Quelli per cui la scuola non è ricominciata. La protesta dei genitori di una materna a Roma: «Vogliono trasformarla in un istituto pollaio» – Il video
Tra coloro per cui la campanella oggi, 14 settembre – giorno del rientro in classe per tanti ma non per tutti, dopo il lungo stop causato dall’emergenza sanitaria di Coronavirus – non è suonata ci sono anche i bimbi e le bimbe della scuola dell’infanzia Isacco Artom di Roma, nel quartiere di Monteverde. Se ne riparla (forse) tra dieci giorni, il 24 settembre.
I genitori lo hanno scoperto – e neppure a chiare lettere, lamentano – venerdì scorso. Non solo: se davvero sarà quello il grande giorno, i loro figli potrebbero tornare in una scuola «pollaio», dove la popolazione studentesca rischia quest’anno di raddoppiare. E il distanziamento? E le norme per contenere i contagi di Covid-19?
Oggi hanno deciso di manifestare davanti al Dipartimento Servizi Educativi e Scolastici di Roma Capitale, chiedendo risposte al Municipio di competenza, il XII. Preoccupati per la sicurezza e la salute dei propri figli.
Il patto di corresponsabilità
«Ci chiedono di firmare il patto di corresponsabilità per sottoscrivere principi e comportamenti da condividere e rispettare per prevenire il contagio da Covid-19 e loro raddoppiano il numero di bambini e maestre presenti nella scuola», spiega Laura, mamma di una bimba, davanti al dipartimento in mattinata.
Comune di Roma | Il patto di corresponsabilità
Già, perché – e anche qui, denunciano, a “mozzichi e bocconi” – i genitori della scuola Artom hanno scoperto ad agosto che il Municipio avrebbe mandato da loro i 65 alunni comunali della Girolami.
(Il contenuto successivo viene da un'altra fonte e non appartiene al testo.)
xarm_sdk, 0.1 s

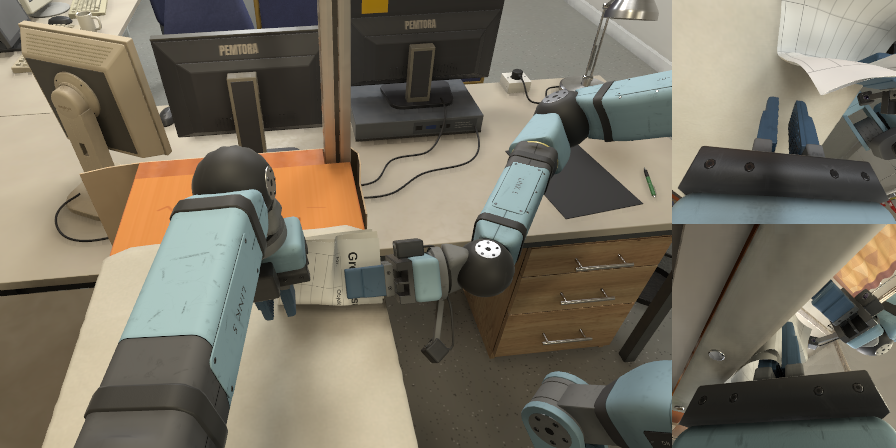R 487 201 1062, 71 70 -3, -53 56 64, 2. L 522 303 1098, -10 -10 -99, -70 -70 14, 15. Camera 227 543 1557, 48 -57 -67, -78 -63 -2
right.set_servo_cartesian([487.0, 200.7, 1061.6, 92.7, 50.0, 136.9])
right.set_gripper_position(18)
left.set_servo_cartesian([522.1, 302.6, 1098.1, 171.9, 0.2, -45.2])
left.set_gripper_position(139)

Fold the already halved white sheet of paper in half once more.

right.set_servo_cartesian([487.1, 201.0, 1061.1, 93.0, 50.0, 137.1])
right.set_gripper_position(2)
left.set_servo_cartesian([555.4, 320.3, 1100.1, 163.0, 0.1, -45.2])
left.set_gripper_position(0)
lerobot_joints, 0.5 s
Alunni – e relativi insegnanti e personale, per un totale di 88 persone – che “vagano” nel quartiere di Monteverde da aprile 2019. Quest’altra scuola infatti, che fa parte dell’istituto comprensivo Margherita Hack, non riaprirà a settembre. Era il 4 aprile dello scorso anno quando un crollo del controsoffitto ha reso inagibile una parte del plesso risale.
Da allora, alunni e docenti vagano appunto per il quartiere. E quella che sarebbe la loro scuola resterà chiusa realisticamente per almeno un altro anno. «Non può essere che l’unica risposta sia mettere altri bambini in una scuola che ne può contenere 100», dicono i genitori. «La ministra dell’Istruzione Lucia Azzolina dice sempre no alle classi pollaio. Ha ragione: “No alla Scuola Pollaio, diciamo noi», aggiunge Giorgia Ercolani, rappresentante dei genitori.
Le informazioni che non arrivano
Venerdì 11 settembre alle ore 16.00, i genitori della Artom ricevono una email in cui si comunica che la scuola riaprirà il 24. «O meglio, la comunicazione è per i genitori della Girolami ma arrivata dalla nostra Poses ((Posizioni Organizzative dei Servizi Educativi e Scolastici, ndr), quindi immaginiamo riguardi anche noi», spiegano.
Alcuni genitori e bambini stamattina si sono presentati davanti all’edificio a Monteverde. «Trovando il cancello chiuso», racconta Emanuela, mamma di un bimbo della Artom di cinque anni. «Io e il mio compagno abbiamo dovuto prendere dei giorni, per coprire questa settimana in cui ancora non c’è scuola. Per la prossima, chissà», dice alzando le spalle.
L’incertezza sulla data del 24 viene anche dal fatto che nell’edificio della Artom sono iniziati – da pochissimo – i lavori di edilizia leggera appunto per provare a ospitare il centinaio di persone, tra bambini e personale, della Girolami. In mattinata i genitori della Artom vengono ricevuti in Dipartimento. «Ci hanno detto che non sapevano niente di tutta la questione. Questione in cui il Municipio ha autonomia», spiega Massimo Romano, papà e parte della delegazione che è salita a colloquio al Dipartimento.
«Ci hanno detto però che le due aule di quello che chiamiamo noi il ‘ballatoio’, come sospettiamo, non si possono fare e non si faranno. Accoglieremo quindi due classi della Girolami, al posto della mensa. E noi siamo d’accordo: non avremo la mensa per tutto l’anno, ma anche i bambini della Girolami hanno diritto ad andare a scuola come i nostri», conclude. «Ma in sicurezza. E questa ce la devono assicurare le istituzioni, che al momento ancora in buona parte tacciono».